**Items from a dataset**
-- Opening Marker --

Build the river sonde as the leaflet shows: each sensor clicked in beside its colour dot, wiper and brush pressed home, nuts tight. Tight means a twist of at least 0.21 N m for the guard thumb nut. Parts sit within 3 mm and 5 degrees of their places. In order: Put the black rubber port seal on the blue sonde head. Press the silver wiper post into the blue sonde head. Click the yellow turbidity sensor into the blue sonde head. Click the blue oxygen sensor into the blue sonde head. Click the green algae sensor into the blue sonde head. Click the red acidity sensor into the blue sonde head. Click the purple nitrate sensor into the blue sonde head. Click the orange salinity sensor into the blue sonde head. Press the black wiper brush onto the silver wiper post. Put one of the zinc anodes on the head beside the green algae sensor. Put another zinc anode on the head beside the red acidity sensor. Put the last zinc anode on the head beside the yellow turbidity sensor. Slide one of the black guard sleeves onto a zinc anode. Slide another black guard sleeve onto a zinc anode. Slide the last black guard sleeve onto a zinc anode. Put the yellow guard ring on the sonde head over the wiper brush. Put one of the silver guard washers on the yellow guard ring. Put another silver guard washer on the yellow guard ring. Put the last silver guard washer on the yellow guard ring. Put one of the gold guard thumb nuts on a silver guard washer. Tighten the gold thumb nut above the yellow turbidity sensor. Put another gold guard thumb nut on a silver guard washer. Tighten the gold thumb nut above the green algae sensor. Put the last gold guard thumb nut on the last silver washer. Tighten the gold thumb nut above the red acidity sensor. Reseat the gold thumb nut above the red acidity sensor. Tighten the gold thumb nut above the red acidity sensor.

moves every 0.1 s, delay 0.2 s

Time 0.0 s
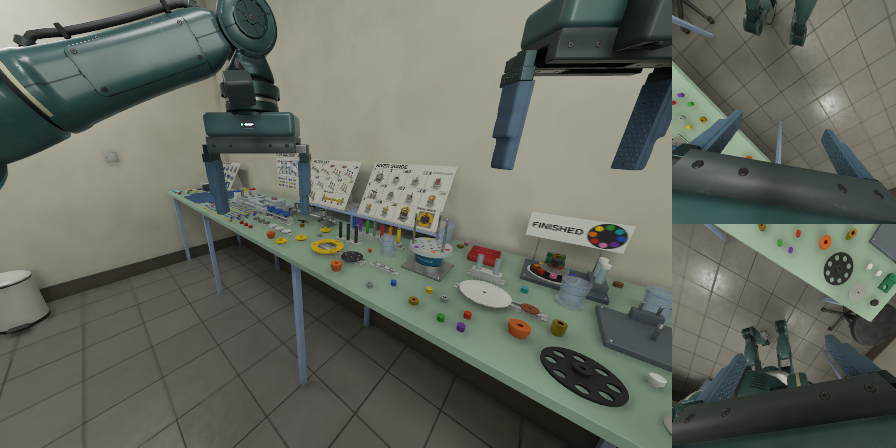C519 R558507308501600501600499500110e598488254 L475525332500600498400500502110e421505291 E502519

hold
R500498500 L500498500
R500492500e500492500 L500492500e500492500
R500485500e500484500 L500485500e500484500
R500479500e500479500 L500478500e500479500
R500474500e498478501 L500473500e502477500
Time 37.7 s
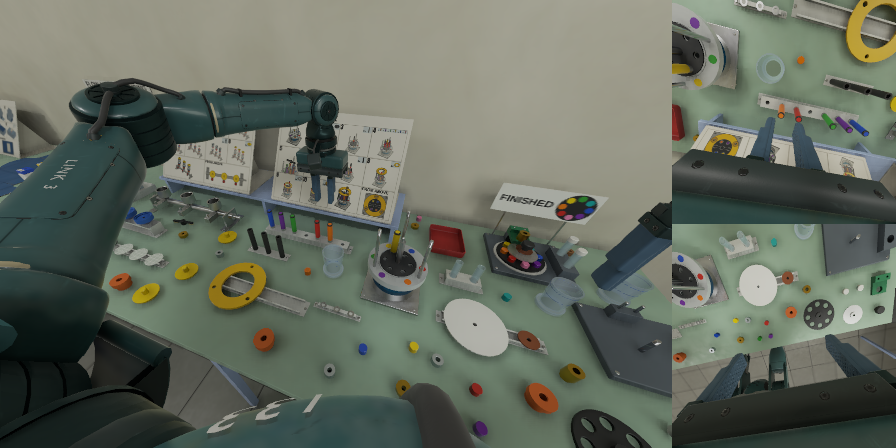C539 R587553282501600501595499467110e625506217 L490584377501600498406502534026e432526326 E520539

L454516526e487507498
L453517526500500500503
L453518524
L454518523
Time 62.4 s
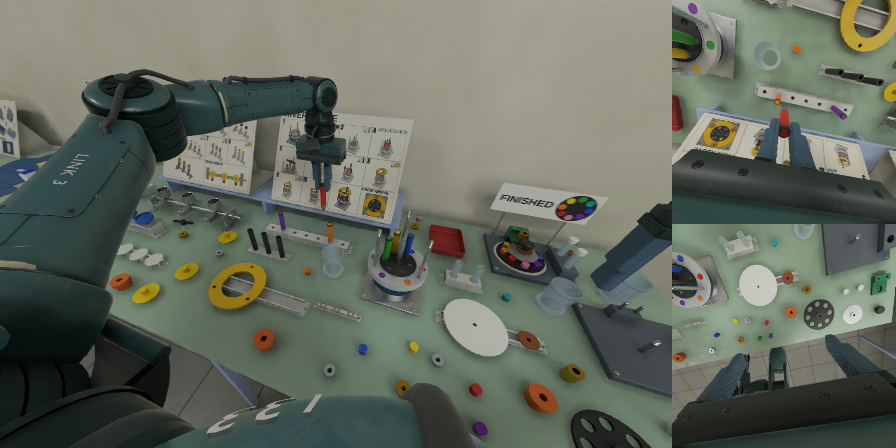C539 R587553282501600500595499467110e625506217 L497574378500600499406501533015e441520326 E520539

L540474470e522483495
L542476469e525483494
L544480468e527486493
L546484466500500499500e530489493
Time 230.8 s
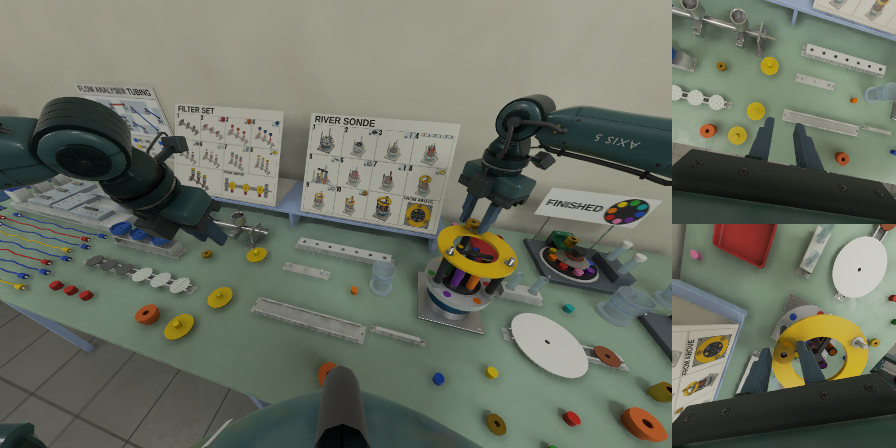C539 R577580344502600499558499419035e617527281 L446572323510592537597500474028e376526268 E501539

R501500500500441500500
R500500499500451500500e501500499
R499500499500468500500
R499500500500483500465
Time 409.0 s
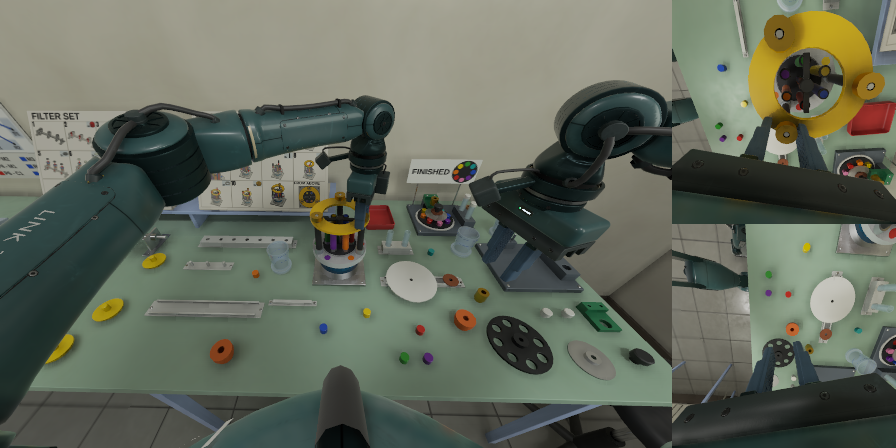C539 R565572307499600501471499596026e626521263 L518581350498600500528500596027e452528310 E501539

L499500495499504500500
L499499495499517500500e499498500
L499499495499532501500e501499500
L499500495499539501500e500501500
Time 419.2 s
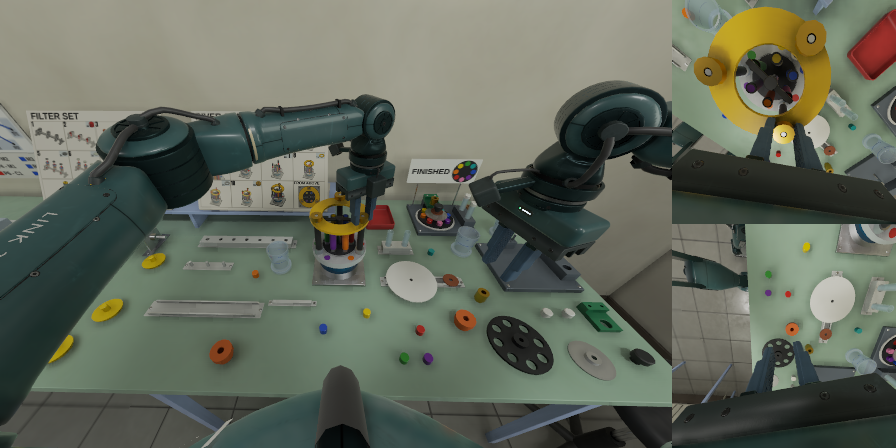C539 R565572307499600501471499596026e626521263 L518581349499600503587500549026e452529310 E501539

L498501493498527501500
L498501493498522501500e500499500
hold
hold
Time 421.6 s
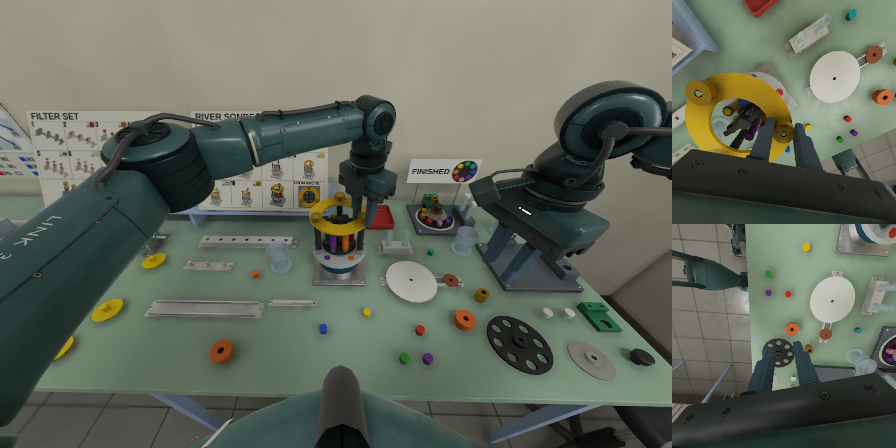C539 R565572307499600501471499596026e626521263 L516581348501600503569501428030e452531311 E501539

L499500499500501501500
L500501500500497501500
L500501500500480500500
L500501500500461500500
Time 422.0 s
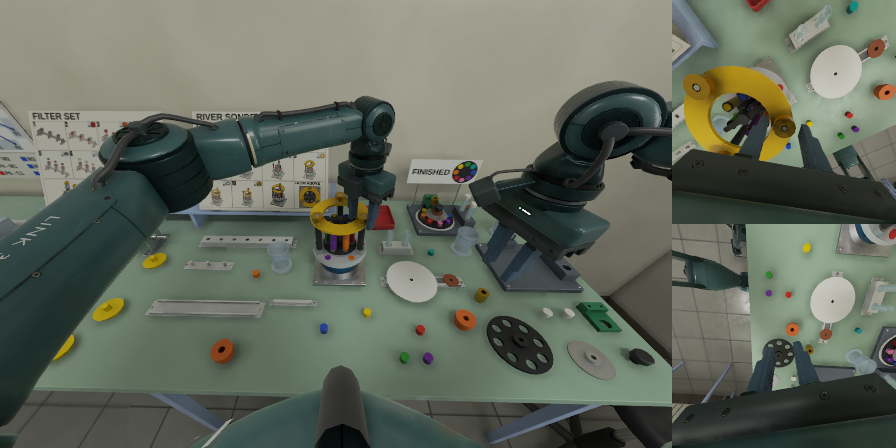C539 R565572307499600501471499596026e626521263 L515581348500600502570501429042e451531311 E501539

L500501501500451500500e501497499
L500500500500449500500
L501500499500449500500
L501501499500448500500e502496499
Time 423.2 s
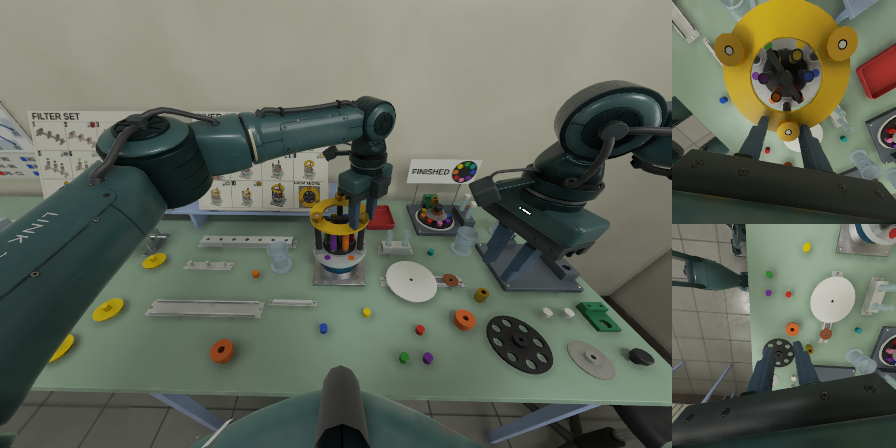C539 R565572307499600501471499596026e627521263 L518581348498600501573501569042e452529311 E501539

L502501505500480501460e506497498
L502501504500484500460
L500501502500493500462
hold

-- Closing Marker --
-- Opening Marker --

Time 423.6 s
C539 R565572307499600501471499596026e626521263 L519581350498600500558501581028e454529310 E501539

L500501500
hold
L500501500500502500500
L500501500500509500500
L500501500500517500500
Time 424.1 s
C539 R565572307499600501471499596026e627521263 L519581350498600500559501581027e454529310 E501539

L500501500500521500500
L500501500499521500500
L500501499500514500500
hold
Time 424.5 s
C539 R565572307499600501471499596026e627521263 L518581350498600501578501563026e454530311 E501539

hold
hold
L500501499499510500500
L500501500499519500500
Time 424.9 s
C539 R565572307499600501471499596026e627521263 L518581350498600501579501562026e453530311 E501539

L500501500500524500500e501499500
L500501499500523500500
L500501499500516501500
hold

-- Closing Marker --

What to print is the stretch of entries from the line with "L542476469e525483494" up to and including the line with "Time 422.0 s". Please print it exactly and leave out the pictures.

L542476469e525483494
L544480468e527486493
L546484466500500499500e530489493
Time 230.8 s
C539 R577580344502600499558499419035e617527281 L446572323510592537597500474028e376526268 E501539

R501500500500441500500
R500500499500451500500e501500499
R499500499500468500500
R499500500500483500465
Time 409.0 s
C539 R565572307499600501471499596026e626521263 L518581350498600500528500596027e452528310 E501539

L499500495499504500500
L499499495499517500500e499498500
L499499495499532501500e501499500
L499500495499539501500e500501500
Time 419.2 s
C539 R565572307499600501471499596026e626521263 L518581349499600503587500549026e452529310 E501539

L498501493498527501500
L498501493498522501500e500499500
hold
hold
Time 421.6 s
C539 R565572307499600501471499596026e626521263 L516581348501600503569501428030e452531311 E501539

L499500499500501501500
L500501500500497501500
L500501500500480500500
L500501500500461500500
Time 422.0 s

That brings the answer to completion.